Nestas circunstâncias, mais que regras básicas de jornalismo, mandaria o bom senso que o Público escrutinasse com especial empenho os tais modelos matemáticos que têm servido para influenciar decisões de políticas públicas que implicam fortes compressões de direitos individuais, em vez de tomar as afirmações de Carlos Antunes como dispensando a verificação dos factos.
Nesta epidemia, os contágios dão-se num determinado momento, que se reflecte nos sintomas mais ou menos três a cinco dias depois, o que implica que as pessoas façam testes mais ou menos entre cinco e sete dias depois do contágio, sendo ainda necessário tempo para saber o resultado, o registar e ser publicado nos relatórios da DGS.
Como as medidas actuam sobre os contágios, uma medida como o fecho de escolas não é visível, de forma relevante, nos números de casos diários antes de nove a dez dias, na melhor das hipóteses, razão pela qual sempre, durante toda a epidemia até aos últimos dias, se considerou que eram precisos pelo menos 15 dias para avaliar os efeitos das medidas.
Pode-se admitir que seja um pouco menos, doze a catorze dias, mas nunca, em nenhum momento, se admitiu que oito dias eram suficientes para que uma medida como o fecho de escolas (cujos efeitos dos primeiros dias no contágio, de resto, seriam com certeza contrabalançados por umas eleições presidenciais que multiplicaram os contactos no dia 24 de Janeiro), se reflectir de forma relevante, no número de casos, ao fim de oito dias.

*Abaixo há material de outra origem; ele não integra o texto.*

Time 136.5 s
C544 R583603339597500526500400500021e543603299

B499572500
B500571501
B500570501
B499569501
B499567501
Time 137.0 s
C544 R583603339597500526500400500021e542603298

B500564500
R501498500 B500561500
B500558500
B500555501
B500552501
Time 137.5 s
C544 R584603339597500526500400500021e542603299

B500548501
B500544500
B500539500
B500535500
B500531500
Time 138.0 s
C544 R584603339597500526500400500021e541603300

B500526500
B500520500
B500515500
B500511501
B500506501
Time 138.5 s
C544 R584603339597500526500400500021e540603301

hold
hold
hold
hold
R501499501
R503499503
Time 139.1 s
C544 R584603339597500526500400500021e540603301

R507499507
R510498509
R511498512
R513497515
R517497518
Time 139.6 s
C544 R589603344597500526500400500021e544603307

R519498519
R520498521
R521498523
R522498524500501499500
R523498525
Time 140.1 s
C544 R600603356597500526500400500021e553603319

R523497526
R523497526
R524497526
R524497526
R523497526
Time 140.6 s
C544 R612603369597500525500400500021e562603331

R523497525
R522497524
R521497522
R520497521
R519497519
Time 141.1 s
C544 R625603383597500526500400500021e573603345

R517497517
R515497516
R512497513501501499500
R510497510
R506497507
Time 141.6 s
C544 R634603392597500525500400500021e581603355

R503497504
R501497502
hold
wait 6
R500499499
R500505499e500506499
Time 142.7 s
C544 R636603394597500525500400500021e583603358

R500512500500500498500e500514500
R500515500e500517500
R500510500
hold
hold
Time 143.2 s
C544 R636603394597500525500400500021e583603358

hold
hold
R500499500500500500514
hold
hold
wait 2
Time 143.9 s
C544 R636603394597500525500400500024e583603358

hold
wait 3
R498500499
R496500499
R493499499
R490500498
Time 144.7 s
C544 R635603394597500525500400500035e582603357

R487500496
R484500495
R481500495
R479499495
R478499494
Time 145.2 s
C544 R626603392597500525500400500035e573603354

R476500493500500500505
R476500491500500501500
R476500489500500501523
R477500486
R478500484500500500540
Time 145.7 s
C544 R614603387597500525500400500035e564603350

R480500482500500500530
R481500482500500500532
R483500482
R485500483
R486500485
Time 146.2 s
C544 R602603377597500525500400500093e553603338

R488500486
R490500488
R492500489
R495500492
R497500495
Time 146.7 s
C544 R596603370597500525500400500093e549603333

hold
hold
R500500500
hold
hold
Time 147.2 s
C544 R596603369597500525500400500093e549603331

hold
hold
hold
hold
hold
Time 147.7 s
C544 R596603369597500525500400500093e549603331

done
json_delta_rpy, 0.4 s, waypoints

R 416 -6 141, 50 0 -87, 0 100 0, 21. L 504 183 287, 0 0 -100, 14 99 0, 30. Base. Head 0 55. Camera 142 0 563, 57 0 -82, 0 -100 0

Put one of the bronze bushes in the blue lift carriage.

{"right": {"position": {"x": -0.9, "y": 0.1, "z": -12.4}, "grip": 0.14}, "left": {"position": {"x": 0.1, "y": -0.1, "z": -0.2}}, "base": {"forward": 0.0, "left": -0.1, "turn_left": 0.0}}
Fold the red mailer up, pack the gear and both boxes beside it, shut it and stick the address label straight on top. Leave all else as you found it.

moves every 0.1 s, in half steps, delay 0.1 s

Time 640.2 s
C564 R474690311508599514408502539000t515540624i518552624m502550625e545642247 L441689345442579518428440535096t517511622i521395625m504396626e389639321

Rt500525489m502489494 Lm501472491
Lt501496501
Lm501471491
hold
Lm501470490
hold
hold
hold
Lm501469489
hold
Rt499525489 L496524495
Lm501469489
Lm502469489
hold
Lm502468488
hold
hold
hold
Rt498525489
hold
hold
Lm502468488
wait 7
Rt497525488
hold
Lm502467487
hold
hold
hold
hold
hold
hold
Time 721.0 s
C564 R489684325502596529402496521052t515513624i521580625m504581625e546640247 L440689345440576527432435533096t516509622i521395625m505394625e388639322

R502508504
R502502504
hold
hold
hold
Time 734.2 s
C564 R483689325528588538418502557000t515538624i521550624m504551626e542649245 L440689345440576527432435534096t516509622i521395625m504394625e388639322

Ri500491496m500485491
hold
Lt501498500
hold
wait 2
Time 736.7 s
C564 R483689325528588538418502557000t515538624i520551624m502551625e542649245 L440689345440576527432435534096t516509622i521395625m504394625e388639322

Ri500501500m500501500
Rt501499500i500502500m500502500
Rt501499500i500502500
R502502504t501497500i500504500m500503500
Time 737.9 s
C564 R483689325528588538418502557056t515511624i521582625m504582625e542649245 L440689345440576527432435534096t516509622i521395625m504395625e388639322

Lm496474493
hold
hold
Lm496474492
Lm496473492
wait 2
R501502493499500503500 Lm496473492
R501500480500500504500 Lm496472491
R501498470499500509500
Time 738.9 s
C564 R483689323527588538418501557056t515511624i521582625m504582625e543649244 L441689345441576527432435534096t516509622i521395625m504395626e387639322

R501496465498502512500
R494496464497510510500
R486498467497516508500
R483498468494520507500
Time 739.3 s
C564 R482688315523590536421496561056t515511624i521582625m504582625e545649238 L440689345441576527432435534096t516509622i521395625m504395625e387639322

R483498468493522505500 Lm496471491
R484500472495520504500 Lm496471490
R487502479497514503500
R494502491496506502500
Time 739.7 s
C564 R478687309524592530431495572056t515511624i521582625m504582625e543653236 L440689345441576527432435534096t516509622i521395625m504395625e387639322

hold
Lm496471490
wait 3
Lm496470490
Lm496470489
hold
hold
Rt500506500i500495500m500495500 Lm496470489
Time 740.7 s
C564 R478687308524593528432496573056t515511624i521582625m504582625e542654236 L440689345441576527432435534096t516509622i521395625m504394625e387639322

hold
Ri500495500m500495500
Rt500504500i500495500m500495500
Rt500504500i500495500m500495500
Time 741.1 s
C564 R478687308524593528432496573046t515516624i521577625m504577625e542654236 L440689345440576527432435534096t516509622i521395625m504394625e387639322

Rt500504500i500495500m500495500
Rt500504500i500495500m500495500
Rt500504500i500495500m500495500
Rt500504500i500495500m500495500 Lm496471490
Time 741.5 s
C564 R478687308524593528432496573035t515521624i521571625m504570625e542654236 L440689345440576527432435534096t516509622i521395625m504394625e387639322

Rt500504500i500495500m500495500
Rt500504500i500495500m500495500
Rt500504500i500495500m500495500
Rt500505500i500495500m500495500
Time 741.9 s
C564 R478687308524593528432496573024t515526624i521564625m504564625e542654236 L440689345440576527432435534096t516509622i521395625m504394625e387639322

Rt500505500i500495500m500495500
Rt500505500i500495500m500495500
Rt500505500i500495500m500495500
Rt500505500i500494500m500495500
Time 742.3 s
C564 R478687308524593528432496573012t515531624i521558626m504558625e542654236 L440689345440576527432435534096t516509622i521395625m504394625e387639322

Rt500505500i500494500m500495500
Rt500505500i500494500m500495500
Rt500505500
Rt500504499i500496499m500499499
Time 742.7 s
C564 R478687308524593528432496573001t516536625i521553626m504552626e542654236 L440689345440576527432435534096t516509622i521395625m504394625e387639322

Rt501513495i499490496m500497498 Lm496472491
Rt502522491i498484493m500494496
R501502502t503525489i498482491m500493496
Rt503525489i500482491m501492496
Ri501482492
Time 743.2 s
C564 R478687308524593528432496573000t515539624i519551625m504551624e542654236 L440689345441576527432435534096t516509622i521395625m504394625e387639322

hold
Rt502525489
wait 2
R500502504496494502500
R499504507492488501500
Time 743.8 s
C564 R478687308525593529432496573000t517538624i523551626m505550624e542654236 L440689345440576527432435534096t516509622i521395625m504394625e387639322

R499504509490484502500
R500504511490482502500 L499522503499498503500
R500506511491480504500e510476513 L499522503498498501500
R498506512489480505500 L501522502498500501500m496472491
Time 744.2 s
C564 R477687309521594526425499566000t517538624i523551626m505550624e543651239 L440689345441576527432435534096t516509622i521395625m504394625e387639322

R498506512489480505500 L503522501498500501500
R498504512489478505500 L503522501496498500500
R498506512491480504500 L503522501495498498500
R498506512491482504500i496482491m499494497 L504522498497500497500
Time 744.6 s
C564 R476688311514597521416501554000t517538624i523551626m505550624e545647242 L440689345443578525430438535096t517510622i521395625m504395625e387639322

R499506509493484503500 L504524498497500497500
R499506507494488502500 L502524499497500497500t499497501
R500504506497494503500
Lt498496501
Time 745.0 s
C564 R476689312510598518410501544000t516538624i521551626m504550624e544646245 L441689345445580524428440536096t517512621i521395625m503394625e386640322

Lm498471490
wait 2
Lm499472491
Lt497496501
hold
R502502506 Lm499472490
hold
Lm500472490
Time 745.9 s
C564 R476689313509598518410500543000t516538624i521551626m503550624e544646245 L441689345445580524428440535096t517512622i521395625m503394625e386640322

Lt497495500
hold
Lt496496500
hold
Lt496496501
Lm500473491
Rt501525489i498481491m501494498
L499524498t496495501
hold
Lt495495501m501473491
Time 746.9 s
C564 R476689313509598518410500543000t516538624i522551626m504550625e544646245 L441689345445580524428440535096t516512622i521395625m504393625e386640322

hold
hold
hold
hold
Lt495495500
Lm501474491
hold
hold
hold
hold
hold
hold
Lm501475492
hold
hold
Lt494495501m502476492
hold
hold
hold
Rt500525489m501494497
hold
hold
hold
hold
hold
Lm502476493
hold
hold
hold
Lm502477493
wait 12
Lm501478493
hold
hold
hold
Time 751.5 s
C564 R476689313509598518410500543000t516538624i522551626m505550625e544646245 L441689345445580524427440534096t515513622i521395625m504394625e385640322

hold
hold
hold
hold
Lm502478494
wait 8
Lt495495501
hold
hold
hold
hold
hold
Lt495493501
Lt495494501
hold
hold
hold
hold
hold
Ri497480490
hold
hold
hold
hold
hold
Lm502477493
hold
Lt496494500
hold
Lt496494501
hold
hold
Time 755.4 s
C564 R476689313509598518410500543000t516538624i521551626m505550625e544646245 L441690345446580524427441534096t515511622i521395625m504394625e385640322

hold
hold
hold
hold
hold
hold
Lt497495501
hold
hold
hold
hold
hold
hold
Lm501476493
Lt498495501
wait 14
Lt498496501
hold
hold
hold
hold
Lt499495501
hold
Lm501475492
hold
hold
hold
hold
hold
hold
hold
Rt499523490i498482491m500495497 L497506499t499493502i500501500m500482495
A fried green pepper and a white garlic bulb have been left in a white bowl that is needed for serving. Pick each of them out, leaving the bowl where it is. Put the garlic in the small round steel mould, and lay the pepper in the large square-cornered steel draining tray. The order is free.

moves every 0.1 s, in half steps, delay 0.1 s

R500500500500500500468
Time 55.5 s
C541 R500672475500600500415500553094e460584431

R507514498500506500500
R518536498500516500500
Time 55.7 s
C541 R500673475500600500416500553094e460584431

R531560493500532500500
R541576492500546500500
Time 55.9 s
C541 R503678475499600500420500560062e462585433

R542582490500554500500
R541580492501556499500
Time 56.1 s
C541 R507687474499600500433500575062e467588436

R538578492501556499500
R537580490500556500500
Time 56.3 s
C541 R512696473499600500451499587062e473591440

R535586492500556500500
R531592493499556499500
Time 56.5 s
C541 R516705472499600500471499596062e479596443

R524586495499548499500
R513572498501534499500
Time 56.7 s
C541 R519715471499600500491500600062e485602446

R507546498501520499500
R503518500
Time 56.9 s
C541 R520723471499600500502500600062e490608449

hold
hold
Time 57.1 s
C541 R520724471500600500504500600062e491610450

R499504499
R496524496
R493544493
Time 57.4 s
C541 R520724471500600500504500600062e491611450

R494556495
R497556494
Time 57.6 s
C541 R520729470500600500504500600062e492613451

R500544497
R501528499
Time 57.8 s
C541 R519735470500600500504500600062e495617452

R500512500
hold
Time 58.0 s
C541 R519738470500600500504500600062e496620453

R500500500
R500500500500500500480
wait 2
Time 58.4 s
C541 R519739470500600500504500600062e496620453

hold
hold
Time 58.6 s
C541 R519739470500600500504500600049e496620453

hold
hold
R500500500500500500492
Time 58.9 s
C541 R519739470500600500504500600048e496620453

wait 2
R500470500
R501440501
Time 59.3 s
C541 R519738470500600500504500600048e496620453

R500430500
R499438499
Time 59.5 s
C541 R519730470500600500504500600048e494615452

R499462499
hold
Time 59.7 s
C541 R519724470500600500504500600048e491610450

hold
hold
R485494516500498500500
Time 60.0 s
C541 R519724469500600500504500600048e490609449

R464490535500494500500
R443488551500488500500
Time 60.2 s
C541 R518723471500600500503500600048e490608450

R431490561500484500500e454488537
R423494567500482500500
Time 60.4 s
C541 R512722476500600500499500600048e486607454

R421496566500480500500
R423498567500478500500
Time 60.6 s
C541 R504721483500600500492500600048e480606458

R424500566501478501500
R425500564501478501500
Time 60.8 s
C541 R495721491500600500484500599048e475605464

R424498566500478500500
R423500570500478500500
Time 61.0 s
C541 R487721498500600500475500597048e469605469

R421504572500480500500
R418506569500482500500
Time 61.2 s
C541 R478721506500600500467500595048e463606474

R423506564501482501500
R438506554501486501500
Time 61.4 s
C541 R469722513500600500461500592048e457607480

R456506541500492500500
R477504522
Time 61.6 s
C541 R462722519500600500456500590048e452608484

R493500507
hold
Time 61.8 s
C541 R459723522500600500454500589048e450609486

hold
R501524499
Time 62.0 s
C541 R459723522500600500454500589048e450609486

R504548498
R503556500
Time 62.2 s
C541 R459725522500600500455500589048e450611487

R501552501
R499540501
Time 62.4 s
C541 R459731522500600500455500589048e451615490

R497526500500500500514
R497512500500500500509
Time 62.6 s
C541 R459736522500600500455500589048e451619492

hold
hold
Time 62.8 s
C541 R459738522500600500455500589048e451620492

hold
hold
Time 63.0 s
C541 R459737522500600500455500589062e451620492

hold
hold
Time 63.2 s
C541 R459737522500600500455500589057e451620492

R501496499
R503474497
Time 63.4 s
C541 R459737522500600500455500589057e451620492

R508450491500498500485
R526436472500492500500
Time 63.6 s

Se dúvidas houvesse – em qualquer caso estranha-se que os jornalistas não queiram saber por que razão sempre se falou em quinze dias e agora, de repente, se fala em oito dias entre medidas e efeito – os jornalistas têm fontes de informação públicas e disponíveis através de um clique, que lhes permitem verificar os factos.
O Instituto Ricardo Jorge publica todas as semanas um relatório sobre o andamento da curva epidémica e da transmissibilidade, o último dos quais é de 5 de Fevereiro.
Nesse relatório, que recoloca os casos em função da data dos sintomas e, portanto, sugere um pico de casos (não de contágios, que é ainda cinco dias antes) anterior ao fecho de escolas, não se confirma qualquer relação entre o fecho de escolas e uma aceleração da queda no número de casos.
Mesmo que os jornalistas queiram esperar pelo relatório do dia 12, para confirmar quando ocorreu o pico de casos, há uma coisa evidente: a queda brusca do R(t), isto é, da “velocidade” a que ocorrem os contágios, ocorre a 18 de Janeiro, não havendo nenhuma alteração relevante da inclinação da curva do R(t) a 22.
Esquecendo que 22 é uma Sexta-feira, e que no Domingo seguinte houve eleições, se o fecho de escolas tivesse tido um efeito relevante na diminuição de contágios, como pretende Carlos Antunes e, o que é mais grave, repete o Público sem qualquer verificação dos factos, isso teria reflexo na curva de evolução do R(t).
A verdade é que nem o gráfico que o Público usa na peça confirma a ideia de uma ligeira desaceleração seguida de uma desaceleração acentuada oito dias após o fecho das escolas.
Uma coisa é o Público achar que apoiar uma evidente campanha pelo fecho de escolas faz parte do esforço patriótico de controlo da epidemia – eu acho que tem é de dar informação, mas isso é irrelevante – outra, completamente diferente e muito grave, é achar que o pode fazer publicando informação não verificada pelo uso das regras básicas do jornalismo.
Lisboa, 9 de Fevereiro de 2021
Ora se o tal Antunes disse que, “5 ou 6 dias depois do confinamento, houve um ligeira desaceleração de casos” e o jornal, na notícia, deturpou para "ligeira desaceleração de contágios", então, se não estavam a dar informação errada, o que estavam a fazer?